Afghan Taliban a Growing Menace to Stability

Tue August 26, 2003 06:52 AM ET

By Mike Collett-White

KANDAHAR, Afghanistan (Reuters) – Operating in growing numbers, the Taliban and their allies have succeeded in destabilizing large parts of Afghanistan and creating conditions that could undermine the U.S. military and central government.

Aid and reconstruction is suspended across swathes of territory in the center, south and southeast, giving Afghans the impression the international community has abandoned them now the Taliban has been formally ousted.

“Once people are discouraged, that is the point of success for them, as no one will collaborate (with the authorities),” said Khalid Pashtun, director of foreign affairs in the south of the country.
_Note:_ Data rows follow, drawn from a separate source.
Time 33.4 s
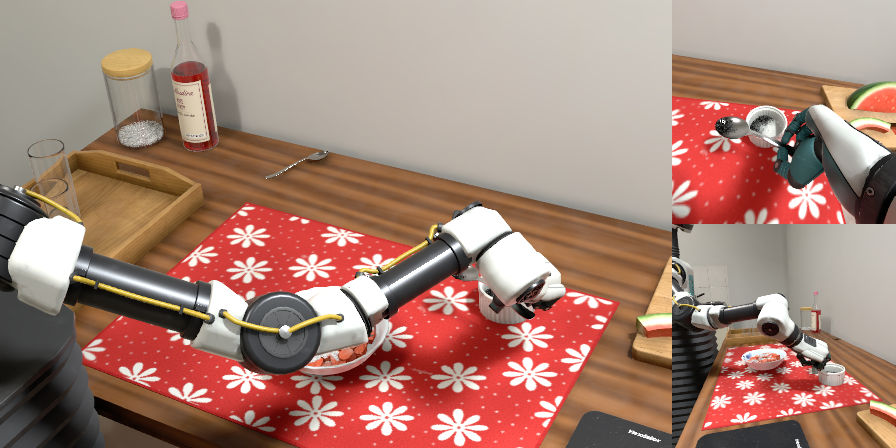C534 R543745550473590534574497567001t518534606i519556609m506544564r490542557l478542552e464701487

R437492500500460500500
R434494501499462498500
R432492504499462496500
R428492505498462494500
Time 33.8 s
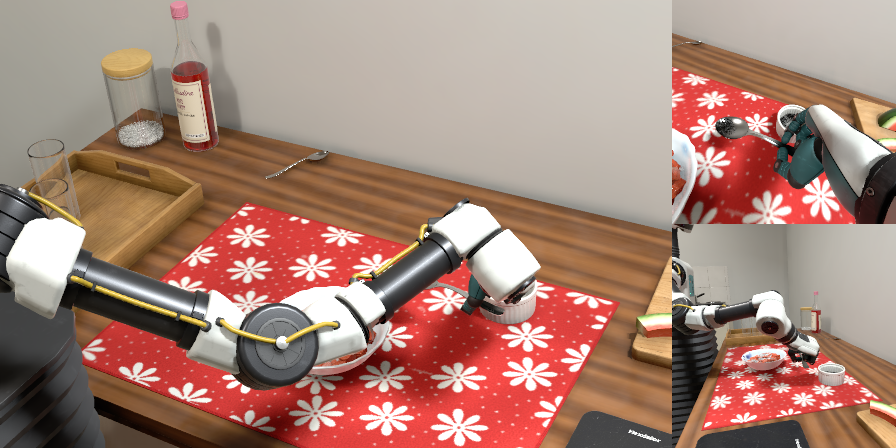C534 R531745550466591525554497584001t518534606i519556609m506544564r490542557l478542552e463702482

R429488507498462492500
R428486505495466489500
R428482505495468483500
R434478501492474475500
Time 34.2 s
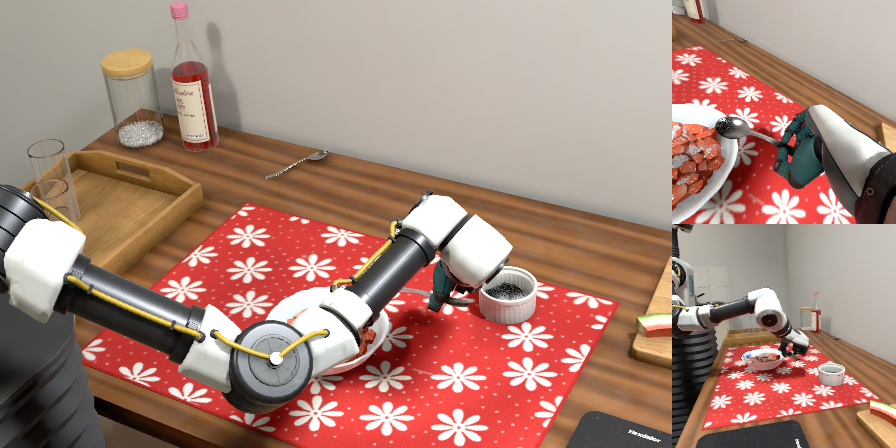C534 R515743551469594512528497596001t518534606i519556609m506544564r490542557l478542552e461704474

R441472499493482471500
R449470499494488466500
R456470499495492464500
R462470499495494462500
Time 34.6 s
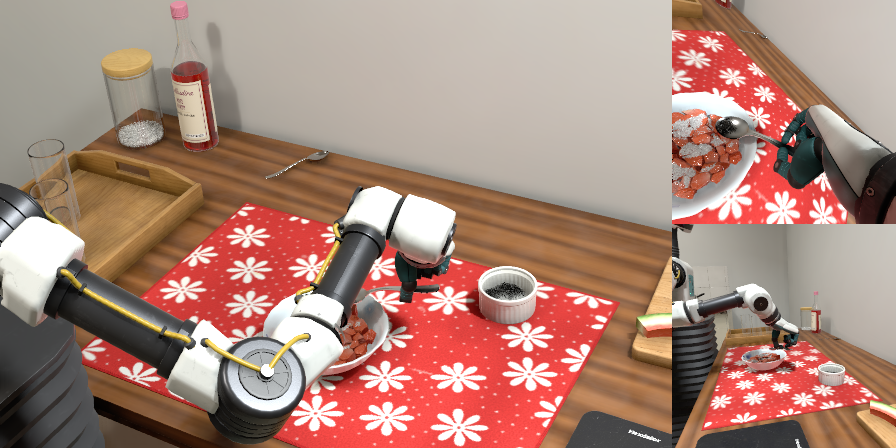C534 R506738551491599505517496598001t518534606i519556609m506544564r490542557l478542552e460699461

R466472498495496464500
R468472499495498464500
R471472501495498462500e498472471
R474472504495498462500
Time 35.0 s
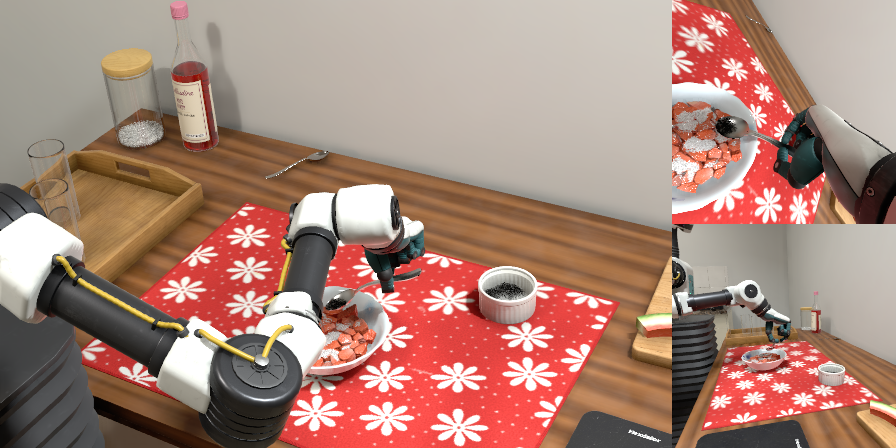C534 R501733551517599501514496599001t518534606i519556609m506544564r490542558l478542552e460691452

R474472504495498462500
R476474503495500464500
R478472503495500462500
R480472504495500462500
Local power brokers are also behind lawlessness in southern and central provinces, further tarnishing the image of U.S. forces in the people’s already skeptical eyes.

The United States recruited warlords to help it topple the Taliban in 2001 and still works with some of them in pursuit of the hard-line militia and the al Qaeda network it sheltered.
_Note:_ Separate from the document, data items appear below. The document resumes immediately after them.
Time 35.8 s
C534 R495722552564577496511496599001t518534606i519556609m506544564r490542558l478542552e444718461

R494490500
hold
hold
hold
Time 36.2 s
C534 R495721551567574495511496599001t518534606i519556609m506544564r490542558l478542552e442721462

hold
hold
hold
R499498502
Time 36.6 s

Officials and aid workers say that most Afghans, including Pashtuns in the conservative south, oppose the ousted Taliban regime, which has stepped up attacks on government forces and is moving in groups as large as 600 fighters.

But they warn that such opposition may weaken if people feel U.S. forces and the international community in general are not doing enough to provide security and fulfil promises to help revive the war-shattered economy.

Critics say the United States may be paying the price for committing only around 10,000 soldiers to Afghanistan compared with about 136,000 in Iraq.